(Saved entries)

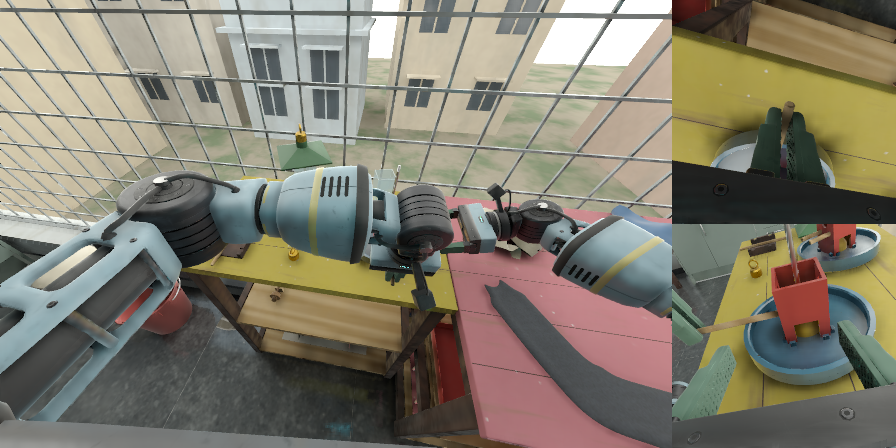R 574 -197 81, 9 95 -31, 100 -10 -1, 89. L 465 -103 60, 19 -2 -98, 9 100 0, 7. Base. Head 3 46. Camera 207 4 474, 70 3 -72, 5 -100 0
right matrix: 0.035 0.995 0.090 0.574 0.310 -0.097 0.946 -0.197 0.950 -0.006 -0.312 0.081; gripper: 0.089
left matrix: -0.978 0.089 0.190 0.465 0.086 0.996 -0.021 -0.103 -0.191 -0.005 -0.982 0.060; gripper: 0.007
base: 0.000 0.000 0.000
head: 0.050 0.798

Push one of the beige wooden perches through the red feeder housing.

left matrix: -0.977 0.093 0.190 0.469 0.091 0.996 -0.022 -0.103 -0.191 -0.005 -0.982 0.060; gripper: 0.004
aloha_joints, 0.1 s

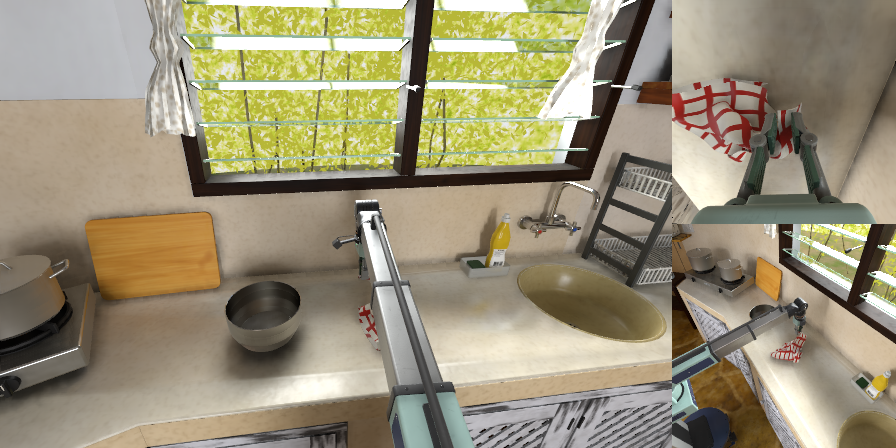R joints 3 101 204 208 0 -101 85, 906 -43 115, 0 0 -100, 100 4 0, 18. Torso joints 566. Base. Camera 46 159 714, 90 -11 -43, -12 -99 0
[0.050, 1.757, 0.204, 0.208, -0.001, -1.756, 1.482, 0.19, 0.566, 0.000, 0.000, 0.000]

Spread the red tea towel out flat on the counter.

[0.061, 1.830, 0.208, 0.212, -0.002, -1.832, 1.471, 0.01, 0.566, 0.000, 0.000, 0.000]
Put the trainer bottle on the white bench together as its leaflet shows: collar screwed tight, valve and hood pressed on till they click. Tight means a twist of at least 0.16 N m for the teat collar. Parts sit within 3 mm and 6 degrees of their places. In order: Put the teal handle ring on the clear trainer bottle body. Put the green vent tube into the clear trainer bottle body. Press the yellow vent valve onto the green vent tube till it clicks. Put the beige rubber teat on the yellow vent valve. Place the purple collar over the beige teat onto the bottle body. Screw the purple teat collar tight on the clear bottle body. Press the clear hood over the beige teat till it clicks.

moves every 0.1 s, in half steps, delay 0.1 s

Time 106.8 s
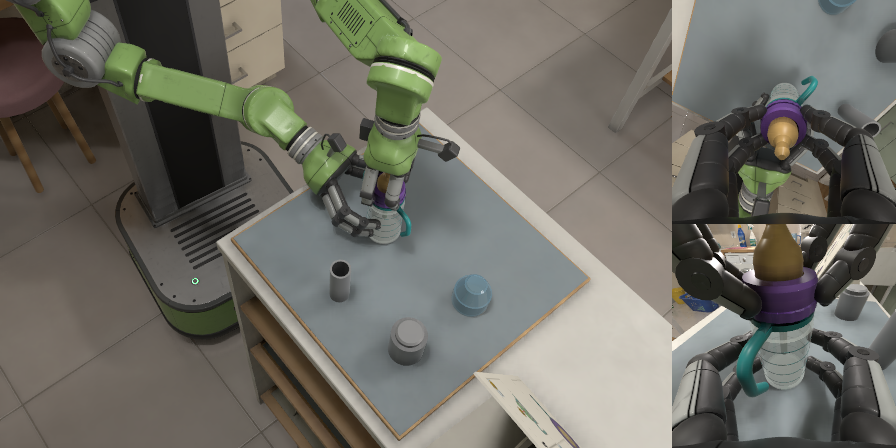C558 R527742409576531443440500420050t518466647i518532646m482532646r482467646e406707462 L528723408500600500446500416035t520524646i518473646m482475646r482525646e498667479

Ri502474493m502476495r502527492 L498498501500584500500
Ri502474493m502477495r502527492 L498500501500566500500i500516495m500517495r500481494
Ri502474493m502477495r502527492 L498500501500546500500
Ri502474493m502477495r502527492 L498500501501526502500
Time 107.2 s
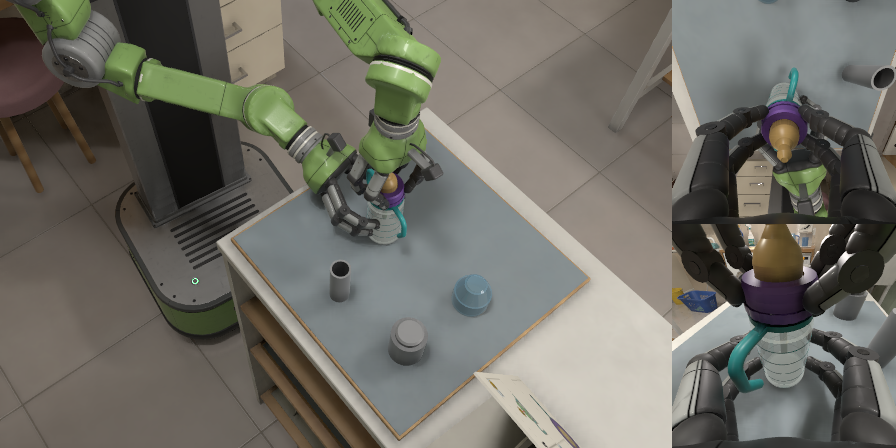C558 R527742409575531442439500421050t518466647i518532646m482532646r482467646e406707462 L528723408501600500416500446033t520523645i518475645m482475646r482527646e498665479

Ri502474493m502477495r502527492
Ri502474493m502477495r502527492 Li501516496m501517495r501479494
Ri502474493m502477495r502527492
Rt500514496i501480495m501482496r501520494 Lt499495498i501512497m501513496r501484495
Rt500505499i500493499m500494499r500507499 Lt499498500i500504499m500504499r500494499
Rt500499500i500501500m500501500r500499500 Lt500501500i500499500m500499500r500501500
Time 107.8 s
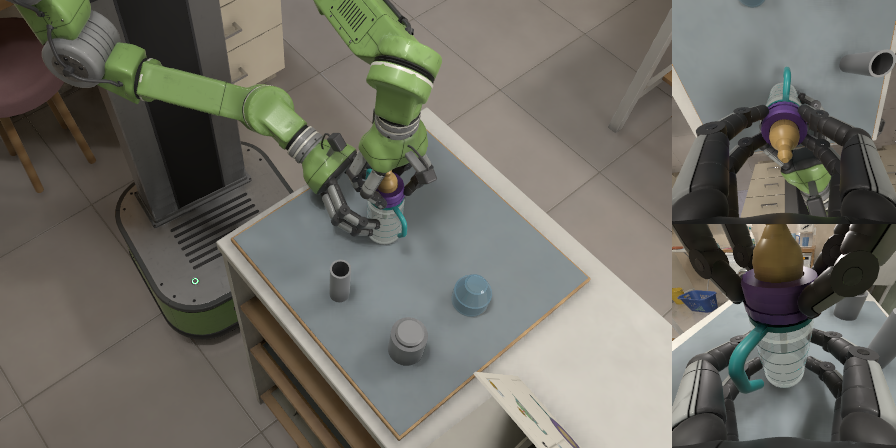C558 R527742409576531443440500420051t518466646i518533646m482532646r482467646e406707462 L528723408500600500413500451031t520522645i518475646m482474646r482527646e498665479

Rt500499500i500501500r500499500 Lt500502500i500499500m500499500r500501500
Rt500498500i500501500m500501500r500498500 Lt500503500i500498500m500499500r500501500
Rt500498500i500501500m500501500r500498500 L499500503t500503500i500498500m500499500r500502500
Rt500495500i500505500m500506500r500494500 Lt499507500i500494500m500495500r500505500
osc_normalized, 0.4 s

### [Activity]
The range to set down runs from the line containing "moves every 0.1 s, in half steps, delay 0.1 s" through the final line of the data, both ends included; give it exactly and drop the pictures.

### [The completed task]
moves every 0.1 s, in half steps, delay 0.1 s

Time 106.8 s
C558 R527742409576531443440500420050t518466647i518532646m482532646r482467646e406707462 L528723408500600500446500416035t520524646i518473646m482475646r482525646e498667479

Ri502474493m502476495r502527492 L498498501500584500500
Ri502474493m502477495r502527492 L498500501500566500500i500516495m500517495r500481494
Ri502474493m502477495r502527492 L498500501500546500500
Ri502474493m502477495r502527492 L498500501501526502500
Time 107.2 s
C558 R527742409575531442439500421050t518466647i518532646m482532646r482467646e406707462 L528723408501600500416500446033t520523645i518475645m482475646r482527646e498665479

Ri502474493m502477495r502527492
Ri502474493m502477495r502527492 Li501516496m501517495r501479494
Ri502474493m502477495r502527492
Rt500514496i501480495m501482496r501520494 Lt499495498i501512497m501513496r501484495
Rt500505499i500493499m500494499r500507499 Lt499498500i500504499m500504499r500494499
Rt500499500i500501500m500501500r500499500 Lt500501500i500499500m500499500r500501500
Time 107.8 s
C558 R527742409576531443440500420051t518466646i518533646m482532646r482467646e406707462 L528723408500600500413500451031t520522645i518475646m482474646r482527646e498665479

Rt500499500i500501500r500499500 Lt500502500i500499500m500499500r500501500
Rt500498500i500501500m500501500r500498500 Lt500503500i500498500m500499500r500501500
Rt500498500i500501500m500501500r500498500 L499500503t500503500i500498500m500499500r500502500
Rt500495500i500505500m500506500r500494500 Lt499507500i500494500m500495500r500505500
osc_normalized, 0.4 s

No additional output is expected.